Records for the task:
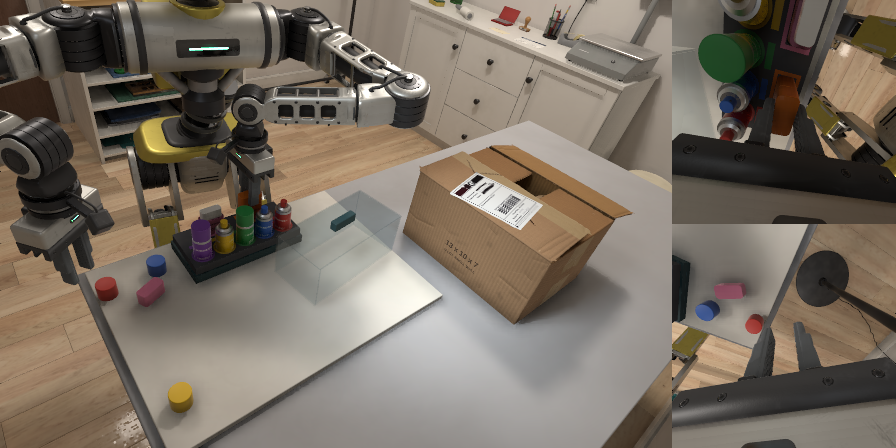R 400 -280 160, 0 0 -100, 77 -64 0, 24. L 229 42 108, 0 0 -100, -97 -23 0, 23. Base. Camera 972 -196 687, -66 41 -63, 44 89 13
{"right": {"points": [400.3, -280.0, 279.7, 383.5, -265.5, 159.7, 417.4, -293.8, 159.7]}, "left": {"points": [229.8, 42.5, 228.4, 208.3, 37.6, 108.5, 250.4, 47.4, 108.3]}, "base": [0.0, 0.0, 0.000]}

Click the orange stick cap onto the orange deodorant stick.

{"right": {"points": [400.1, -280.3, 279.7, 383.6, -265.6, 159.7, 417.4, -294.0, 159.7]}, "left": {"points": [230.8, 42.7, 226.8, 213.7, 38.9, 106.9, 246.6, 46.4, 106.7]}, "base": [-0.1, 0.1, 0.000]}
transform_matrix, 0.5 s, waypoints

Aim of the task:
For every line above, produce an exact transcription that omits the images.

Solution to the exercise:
R 400 -280 160, 0 0 -100, 77 -64 0, 24. L 229 42 108, 0 0 -100, -97 -23 0, 23. Base. Camera 972 -196 687, -66 41 -63, 44 89 13
{"right": {"points": [400.3, -280.0, 279.7, 383.5, -265.5, 159.7, 417.4, -293.8, 159.7]}, "left": {"points": [229.8, 42.5, 228.4, 208.3, 37.6, 108.5, 250.4, 47.4, 108.3]}, "base": [0.0, 0.0, 0.000]}

Click the orange stick cap onto the orange deodorant stick.

{"right": {"points": [400.1, -280.3, 279.7, 383.6, -265.6, 159.7, 417.4, -294.0, 159.7]}, "left": {"points": [230.8, 42.7, 226.8, 213.7, 38.9, 106.9, 246.6, 46.4, 106.7]}, "base": [-0.1, 0.1, 0.000]}
transform_matrix, 0.5 s, waypoints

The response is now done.